Are you eligible for a Tax Rebate?
If you had a PPI Payout after April 2017 you could be due money back.
A quick guide to PPI
Payment Protection Insurance policies were supposed to be a way of making sure you didn’t get in trouble paying off things like loans, credit cards and mortgages. If you got sick or lost your job, for instance, the policy would keep up your payments until you were back on your feet. They actually weren’t a bad idea – in theory, at least. The trouble was, PPI schemes turned out to be a pretty big money-spinner, so companies were pushing their staff to sell to customers at every opportunity, whether they needed them or not. Quite a few people never even realised they’d signed up for PPI, because it was buried too deeply in the small print of their agreements.
Eventually, the authorities caught on to what was happening and dragged the PPI sellers back into line. Single-premium PPI policies were banned outright in 2009, and lenders were forced to start taking complaints seriously. This meant a lot of people getting payouts for wrongly sold PPI agreements.
What got taxed?
Since this is all money you shouldn’t have paid in the first place, your refunded PPI payments themselves aren’t taxed. However, you’re not just getting those payments back. You’re also getting some interest on them, to try and put you back where you should’ve been financially by now if you hadn’t been wrongly charged for PPI. So, on top of your actual payments, you’re getting:
- Interest on any additional loans that might have been dumped on top of your existing ones to fund your PPI payments.

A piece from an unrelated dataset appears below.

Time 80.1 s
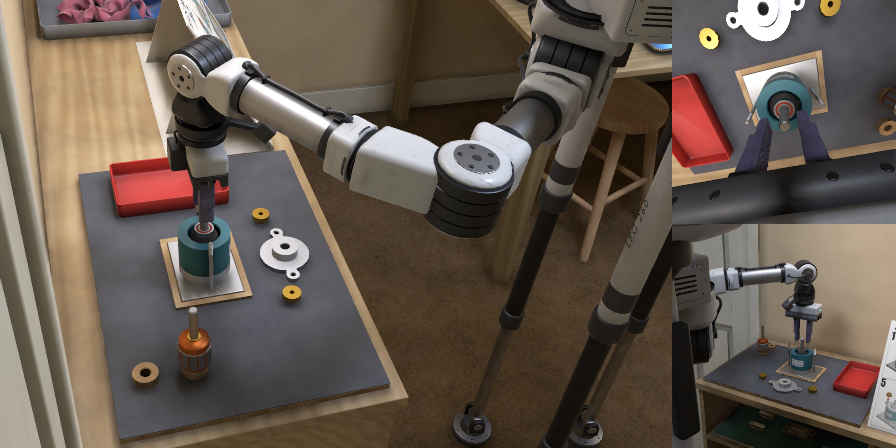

- Another 8% per year in statutory interest.
It’s that last part that’s eligible to be taxed. It’s treated the same as any savings interest you might be getting.
Getting your money back!
Since 2016, most people have been able to earn up to £1,000 a year in interest tax-free (the Personal Savings Allowance). That includes the 8% interest on your PPI payout. People earning over £50,000 have a lower cap of £500 tax-free, while anyone making over £150,000 gets nothing. The thing is, most of those PPI payouts have still been getting taxed at the Basic Rate of 20%, even if they shouldn’t have been. That means you could still be owed money even if you were making enough to pay tax.
The tax you pay is worked out based on the year you got your payout, so if you were earning less than your tax-free Personal Allowance then, you shouldn’t have been taxed on your payout at all. If you got your payout after April the 6th 2016, you should also have got the benefit of your Personal Savings Allowance.